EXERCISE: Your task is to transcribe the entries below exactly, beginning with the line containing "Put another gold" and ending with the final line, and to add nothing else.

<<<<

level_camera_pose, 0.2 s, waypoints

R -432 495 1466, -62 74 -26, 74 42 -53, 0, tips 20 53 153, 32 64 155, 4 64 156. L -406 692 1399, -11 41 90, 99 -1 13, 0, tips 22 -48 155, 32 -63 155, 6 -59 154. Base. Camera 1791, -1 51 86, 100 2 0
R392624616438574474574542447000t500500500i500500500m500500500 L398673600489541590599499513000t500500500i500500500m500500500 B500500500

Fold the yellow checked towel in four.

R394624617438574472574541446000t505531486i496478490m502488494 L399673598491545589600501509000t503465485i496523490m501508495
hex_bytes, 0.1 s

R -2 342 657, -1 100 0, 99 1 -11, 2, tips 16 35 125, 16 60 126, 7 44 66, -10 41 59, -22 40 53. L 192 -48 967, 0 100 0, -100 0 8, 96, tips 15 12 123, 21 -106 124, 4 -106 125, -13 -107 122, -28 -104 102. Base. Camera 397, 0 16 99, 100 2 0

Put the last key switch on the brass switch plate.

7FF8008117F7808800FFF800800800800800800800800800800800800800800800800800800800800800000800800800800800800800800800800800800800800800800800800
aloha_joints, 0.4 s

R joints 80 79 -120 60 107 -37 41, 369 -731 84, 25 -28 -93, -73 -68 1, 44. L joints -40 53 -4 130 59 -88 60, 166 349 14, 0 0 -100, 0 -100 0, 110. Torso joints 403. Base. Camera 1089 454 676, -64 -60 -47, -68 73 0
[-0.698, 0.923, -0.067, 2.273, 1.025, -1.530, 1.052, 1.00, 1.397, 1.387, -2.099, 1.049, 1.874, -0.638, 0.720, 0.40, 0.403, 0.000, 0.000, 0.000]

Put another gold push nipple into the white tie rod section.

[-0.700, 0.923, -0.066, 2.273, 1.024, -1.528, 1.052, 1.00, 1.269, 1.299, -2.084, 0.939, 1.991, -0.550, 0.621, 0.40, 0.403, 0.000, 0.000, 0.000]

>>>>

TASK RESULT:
Put another gold push nipple into the white tie rod section.

[-0.700, 0.923, -0.066, 2.273, 1.024, -1.528, 1.052, 1.00, 1.269, 1.299, -2.084, 0.939, 1.991, -0.550, 0.621, 0.40, 0.403, 0.000, 0.000, 0.000]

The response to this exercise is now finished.